My once-a-week phone visit with my sis...just the distraction I need to help me get through the laundry!

A date with my handsome husband to the Trans Siberian Orchestra this afternoon...with FREE tickets! Doesn't get any better than that!

Nick is only working half the day today. It will be so wonderful to be able to share most of the weekend together.

Crunchy banana nut granola, sweatpants and a lazy weekend ahead...

Friday, November 5, 2010

#4 My Bed

I have been just LOVING my bed!

Don't know whether to blame it on these cold, dark days or my extreme fatigue this week, but there is no sweeter feeling than laying my head down on my pillow and snuggling in for the night. Mmmmmmm....

And, when my alarm goes off in the morning and it's STILL dark outside, forget about it! I burrow in for just a few more stolen minutes.

It's weird, I know, but I'm thankful for my cozy bed!

Wednesday, November 3, 2010

#3 Friends

Three girls laughing
I said a sad goodbye to a friend today. She and her family are moving 3 hours away, which is *just* too far for an easy day visit...hopefully we will get to enjoy a weekend together this summer!

This afternoon reminded me that I have some wonderful friends, a fact that really hit me when I turned 30 this year and realized just how rich these friendships have made my life.

I love how very different each of these friends are...for example, a domesticated musician with a dark wit and generous soul; a sweet and intuitive social worker who loves mysteries and vintage fashion; a strong and lovely mama with a penchant for gourmet cooking and deep writing; a joyful and loving woman who excels in embracing others with her kindness and compassion...different, and yet, these women (and others I am blessed to know) are the same.

They are honest. Real.

Trustworthy of my deepest, darkest secrets.

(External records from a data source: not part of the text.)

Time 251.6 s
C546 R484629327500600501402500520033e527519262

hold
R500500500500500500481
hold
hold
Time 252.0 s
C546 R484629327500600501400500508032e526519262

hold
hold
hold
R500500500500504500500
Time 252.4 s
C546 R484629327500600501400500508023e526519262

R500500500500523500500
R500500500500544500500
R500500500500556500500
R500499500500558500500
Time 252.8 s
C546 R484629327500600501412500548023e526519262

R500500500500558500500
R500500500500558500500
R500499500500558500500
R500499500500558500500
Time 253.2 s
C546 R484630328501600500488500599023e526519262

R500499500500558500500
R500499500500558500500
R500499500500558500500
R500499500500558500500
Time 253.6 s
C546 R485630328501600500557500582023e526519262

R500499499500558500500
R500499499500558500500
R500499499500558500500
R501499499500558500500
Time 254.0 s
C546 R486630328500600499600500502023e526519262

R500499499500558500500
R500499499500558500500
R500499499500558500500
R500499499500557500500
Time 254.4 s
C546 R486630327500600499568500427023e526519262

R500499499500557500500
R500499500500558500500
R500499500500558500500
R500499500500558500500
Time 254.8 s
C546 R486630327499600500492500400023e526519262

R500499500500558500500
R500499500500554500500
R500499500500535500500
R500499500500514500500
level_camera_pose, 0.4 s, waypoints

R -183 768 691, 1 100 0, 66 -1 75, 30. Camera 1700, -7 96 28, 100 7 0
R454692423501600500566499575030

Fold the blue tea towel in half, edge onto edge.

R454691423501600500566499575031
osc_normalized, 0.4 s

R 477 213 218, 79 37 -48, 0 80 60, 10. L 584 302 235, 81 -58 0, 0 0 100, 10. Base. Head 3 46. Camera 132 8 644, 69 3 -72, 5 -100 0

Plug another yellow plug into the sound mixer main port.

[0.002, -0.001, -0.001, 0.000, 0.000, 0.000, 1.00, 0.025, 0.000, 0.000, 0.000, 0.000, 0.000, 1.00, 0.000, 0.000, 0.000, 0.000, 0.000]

They are fiercely loyal to their husbands, families and loved ones. They love my family.

They know how to laugh at life and themselves. They have cried with me.

They realize intuitively that a good conversation involves equal amounts of talking and listening.

They are the kind of women you meet and wish you could share your life with...even if only for a little while.

And I am just lucky enough to have had that wish come true.

Tuesday, November 2, 2010

#2 My sister



Today I am thankful for my sister Liz.

She and her husband Rey are missionaries in the mountains of central Mexico, which is a lonely place for a vivacious American girl! I am thankful for her eternal optimism, her tenacious spirit and her willingness to serve in a place that makes nearly every aspect of her life difficult.

I am thankful for our Saturday phone conversations.

I am thankful for our inside jokes.

I am thankful for her honesty and for her willingness to listen to my *humble* opinions.

I am thankful for the childhood memories we share.

I am thankful for her wisdom.

So thankful for my little sister, Liz!

Monday, November 1, 2010

Thankful

My goal is to blog every day until Thanksgiving about one thing I am thankful for.
My sparse blogging recently seems to indicate my reaching that goal is doubtful, but let's see how I do!

#1 I am thankful for my life. I can honestly say it is richer and more satisfying than any of my girlhood daydreams...you'll see what I mean over the next 20-something days!

Saturday, October 9, 2010

Edna Ferber

Salmon Leaping, River Tay, Scotland, UK

Wasn't marriage, like life, unstimulating and unprofitable and somewhat empty when too well ordered and guarded?

Wasn't it finer, more splendid, more nourishing,
when it was, like life itself,
a mixture of the sordid and the magnificent;
of mud and stars;
of earth and flowers;
of love and hate and laughter and tears and ugliness and beauty and hurt?

-Show Boat, 1926

Wednesday, September 8, 2010

First Day


Today was Asher's first day of Kindergarten.

He was so cute and excited as he went into his classroom and settled into his desk. His teacher, Mrs. Corey, is a wonderful woman with a loving heart...we will love sharing this school year with her!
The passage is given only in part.